I needed a file format that…

  • Is whitelisted in the server's content type compression list, from either GitHub Pages or Cloudflare. I’m aware that Netlify allows custom headers which may be able to set gzip headers, but I’m not moving the site there for now.
  • Bypasses Parcel’s intelligent asset handling. For example, if .json is used, Parcel will include the file content into the JavaScript bundle.
  • Is not confusing for me to revisit in the future. If I use .png, which could work, the future me would be confused and wonder why it’s used for a non-image file 😅.

I tried pre-compressing the file into .gz but weird things just happen when trying to read the file in JS. 😅

In the end, I chose .ico because it’s one of the formats that is a (image) binary and can be gzip compressed at the same time.

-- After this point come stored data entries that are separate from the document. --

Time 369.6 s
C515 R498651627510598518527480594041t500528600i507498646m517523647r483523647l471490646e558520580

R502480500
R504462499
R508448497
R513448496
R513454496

It is also rarely used, unlike normal image formats, which could prevent conflicts with other files. I could use .ttf or .otf extensions too but it could be confused with actual font files.

I named the file as trees.min.mp.ico, tested it and it works. 🤩

The launch and the aftermath

On 30 April 2019, I finally relaunched ExploreTrees.SG V2.

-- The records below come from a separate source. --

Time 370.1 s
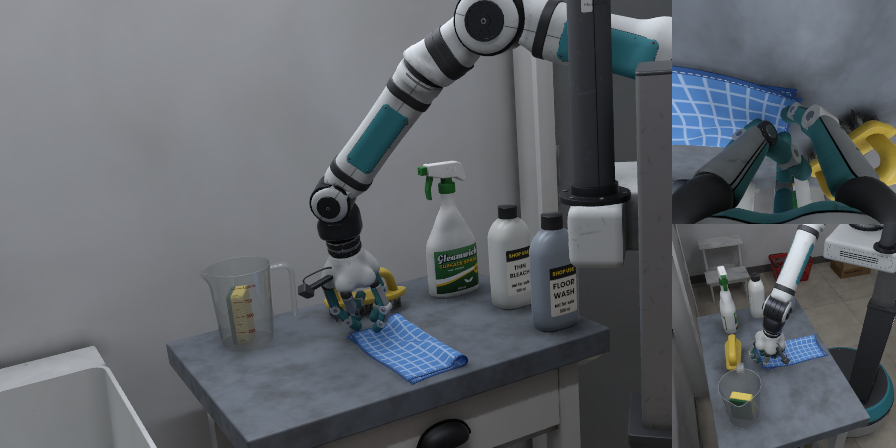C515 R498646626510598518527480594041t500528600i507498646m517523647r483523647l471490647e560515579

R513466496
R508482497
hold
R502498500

GIF screenshot of ExploreTrees.SG

Despite all my effort rewriting the code and pushing the limits, I’m especially proud of the 3D trees. It feels like an achievement-unlocked moment for me. 🤩

ExploreTrees.SG showing an overview of all 3D trees

It got featured on Reddit /r/singapore, thanks to a friend 😉.

Reddit post on /r/singapore titled “My friend took NParks’s data and built a site for people to visualise the various trees around Singapore"

Feedback has been positive so far. I’m surprised that the conditional routing for Version 1 and 2 seems smooth enough that no one noticed it. 😝

A day after the launch, I received a pretty interesting email at 2 AM.

Email titled “Map Building Help”, received at 2:14 AM

So this person asked me for my advice on creating a map for all durian trees in Singapore! I was reading this in the morning, had a good laugh and ignored it. 😂

It was Labor Day and there’s no work. In the afternoon, I had a hunch that this person might not be joking after all.

So, I did some research on durians, found a Wikipedia page on List of Durio species, looked through the dataset and found 286 Durio species! 😱

Terminal showing a node script for durian listing down the durio species

I didn’t know that there are durian trees in Singapore! Even more surprising, durian trees have flowers! 😱

The next logical step is to quickly load them up on a map.

Durio species trees plotted on a map

Looking at this, I was thinking to myself. Are there any other fruit trees in Singapore? I searched through the Internet and found a list of fruit tree species names. I was thinking of how to visualise the fruits on a map, maybe still colorful circles or fruit icons instead? There could be too many exotic fruits to be shown so maybe need to be filtered to only those “popular” ones?

Hmm, yeah… Lots of ideas, yet so little time.

From my experience in building side projects, it’s always good to hold on to an idea for some time before executing them. This time, I’ve already had so much fun rebuilding everything, squeezing every inch of the performance, and even modelling 3D trees on a map. Most importantly I manage to launch my open-source work to the public before I got bored of it. 😆

This has been fun and I’ve learnt a lot.